The logic and computational details of chi-square tests are described
in Chapter 8 of Concepts and Applications.
This unit will calculate the value of chi-square for a one-dimensional "goodness of fit" test, for up to 8 mutually exclusive categories labeled A through H. To enter an observed cell frequency, click the cursor into the appropriate cell, then type in the value. Expected values can be entered as either frequencies or proportions. If you enter the expected values as proportions, the entries can take the form of either decimal fractions such as .25, or common fractions such as 1/4. Whenever possible, it is better to enter common fractions rather than rounded decimal fractions: 1/3 rather than .3333; 1/6 rather than .1667; and so forth.

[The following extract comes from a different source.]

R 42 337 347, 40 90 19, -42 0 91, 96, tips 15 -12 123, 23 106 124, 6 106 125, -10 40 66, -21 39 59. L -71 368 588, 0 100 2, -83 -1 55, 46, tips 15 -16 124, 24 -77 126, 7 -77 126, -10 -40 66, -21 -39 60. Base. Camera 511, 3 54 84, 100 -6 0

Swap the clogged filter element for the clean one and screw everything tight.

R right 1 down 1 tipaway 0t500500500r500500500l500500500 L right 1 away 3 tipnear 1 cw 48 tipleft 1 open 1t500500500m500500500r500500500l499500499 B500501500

When all observed and expected values have been entered, click the «Calculate» button. To perform a new analysis with a new set of data, click the «Reset» button.

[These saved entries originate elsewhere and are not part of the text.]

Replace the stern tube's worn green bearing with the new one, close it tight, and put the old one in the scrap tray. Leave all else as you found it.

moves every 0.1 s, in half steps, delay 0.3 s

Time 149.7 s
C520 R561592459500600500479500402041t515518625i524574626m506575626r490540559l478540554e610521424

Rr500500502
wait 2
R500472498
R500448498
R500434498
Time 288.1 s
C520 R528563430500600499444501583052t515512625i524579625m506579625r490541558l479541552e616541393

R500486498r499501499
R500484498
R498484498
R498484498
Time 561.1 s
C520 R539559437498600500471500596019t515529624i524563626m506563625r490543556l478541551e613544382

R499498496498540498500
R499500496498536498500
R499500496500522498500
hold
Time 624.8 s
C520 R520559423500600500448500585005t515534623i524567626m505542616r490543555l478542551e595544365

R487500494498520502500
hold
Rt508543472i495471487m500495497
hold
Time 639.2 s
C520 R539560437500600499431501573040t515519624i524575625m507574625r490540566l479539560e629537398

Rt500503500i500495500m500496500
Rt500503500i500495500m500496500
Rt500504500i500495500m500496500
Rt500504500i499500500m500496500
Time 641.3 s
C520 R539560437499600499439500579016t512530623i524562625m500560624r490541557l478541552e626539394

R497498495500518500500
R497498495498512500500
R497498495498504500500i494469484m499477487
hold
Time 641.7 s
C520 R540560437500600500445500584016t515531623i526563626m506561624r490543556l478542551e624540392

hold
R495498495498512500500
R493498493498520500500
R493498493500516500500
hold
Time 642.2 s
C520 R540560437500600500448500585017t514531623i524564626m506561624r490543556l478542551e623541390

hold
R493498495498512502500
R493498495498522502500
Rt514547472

Monte Carlo Simulation of the Multinomial Sampling Distribution
Each click of this button will draw 200 random samples, each of size n=, from a multinomial distribution that includes categorical outcomes, A, B, C, etc. The mere-chance probability for each category is defined by the corresponding value that appears in the data-entry table under the heading "Expected Proportion." For each sample, a chi-square measure is taken of the aggregate degree to which the 'observed' frequencies differ from the expected frequencies, and a running talley is kept of the proportion of such measures that are equal to or greater than the observed chi-square value obtained in the main analysis. This talley is what appears, following each batch of 200 simulated samples, in the text box labeled "Estimated Probability (Cumulative)." Note that each batch of 200 samples will take a moment to complete, depending on the speed of your computer, and that processing time increases exponentially as a function of n. Optimally, your probability estimate should be based on several thousand samples.